Originally, it was the Casino Borghese (a small country villa). Built in the 17th-century, this was the private residence of Scipione Borghese – a Roman cardinal and secretary to the Pope.

When it was first built, the house was situated outside of the walls of the city of Rome. It covered an area of almost three square miles, and was located near the Porta del Popolo.

Casino Borghese was designed by the Flemish architect Giovanni Vasanzio, in the style of an ancient Roman villa. It was partly built using stones obtained from ancient Roman monuments, including the Arch of Claudius, which once stood on Via Flaminia.

The casino was an ornate residence, and was once described by John Evelyn in 1644 as “an Elysium of delight,” noting that it boasted “Fountains of sundry inventions, Groves and small Rivulets of Water” as well as a menagerie of animals, including ostriches, peacocks and swans.

Galleria Borghese

Scipione Borghese himself was an avid collector of art. Once his villa had been built, he set about filling the walls and spaces with pieces from his own private art collection. Over the years, his collection grew.

Notably, it contained a number of sculptures by Baroque architect and artist, Gian Lorenzo Bernini, which sat in pride of place at the property. Not only that, but Bernini was also commissioned to create pieces specifically for the house. This was to such an extent that, today, the Galleria Borghese is home to the largest collection of works by Bernini in the world.

With all these masterpieces on display around his house, Scipione naturally played host to parties to show off his collection. Villa Borghese became a hotbed of aristocratic social events, where he would impress Rome’s elites and artists alike with his treasure of paintings and sculpture.

The property remained under the ownership of the Borghese family for many centuries, undergoing some renovations and redesigns in the 17th and 18th centuries. For example, in 1775, the garden was recast into the style of a (then very fashionable) English-style garden by the architect Antonio Asperucci.

The late 18th century also brought with it a momentous occasion: this is when part of the property transitioned to become a public museum.
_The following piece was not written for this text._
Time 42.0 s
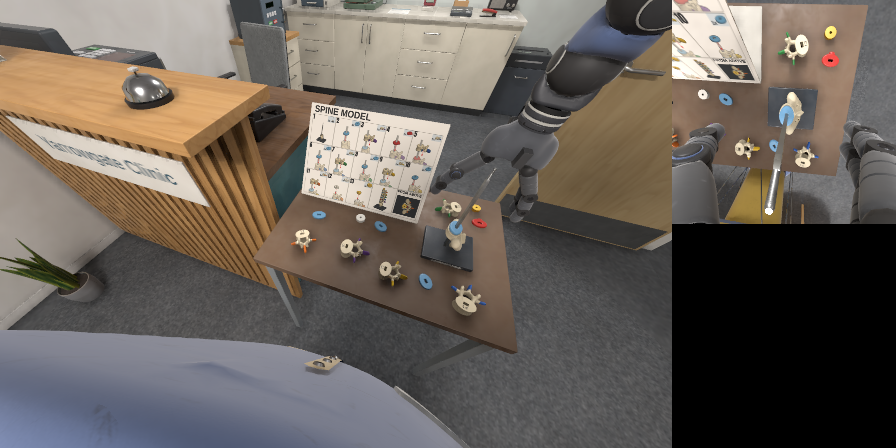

Eventually, the villa – along with the entire estate – was sold to the Italian government in 1902. It was then officially opened to the public as the Galleria Borghese. Much of the collection on display is part of the original Scipione collection, with a few pieces added and sold over the years. It’s an impressive array of masterpieces, spanning millennia of creativity in the Italian peninsula.

The gallery itself comprises 20 rooms set across two floors. The main floor focuses on classical antiques of the 1st to the 3rd centuries AD, and is home to not only sculpture but also ancient Roman mosaics, too. The interior design alone makes the Galleria Borghese worth a visit, with eye-catching frescoed ceilings, gilded details and ornate grotesque decorations.

Seeing the ancient artwork here is a good way to start your journey. Here you can see important pieces from landmark artists who paved the way in the ancient world, bringing classical styles into the modern world.

You should also read my post The Most Beautiful Palaces In Rome.

What To See When Visiting Borghese Gallery

As you can tell, there’s a lot to see at the Galleria Borghese. It pays to know a few important works of art and sculptures to make a beeline for. Here are just a few of the most famed pieces in the collection. There are many more worth checking out!

Bernini’s The Rape of Proserpina

This is a must-see if you’re visiting the gallery. It was designed by Bernini specifically for the room in which it is still situated. What’s most impressive is the fact that Bernini carved this in 1621-22, making him just 23 years old at the time of its completion.

The sculpture itself is a dramatic depiction of the abduction of Proserpina, an ancient Roman goddess who was taken to the Underworld by its ruler, the god Pluto. Although at first sight, the sculpture is striking, a further examination reveals Bernini’s skill at reproducing the human form.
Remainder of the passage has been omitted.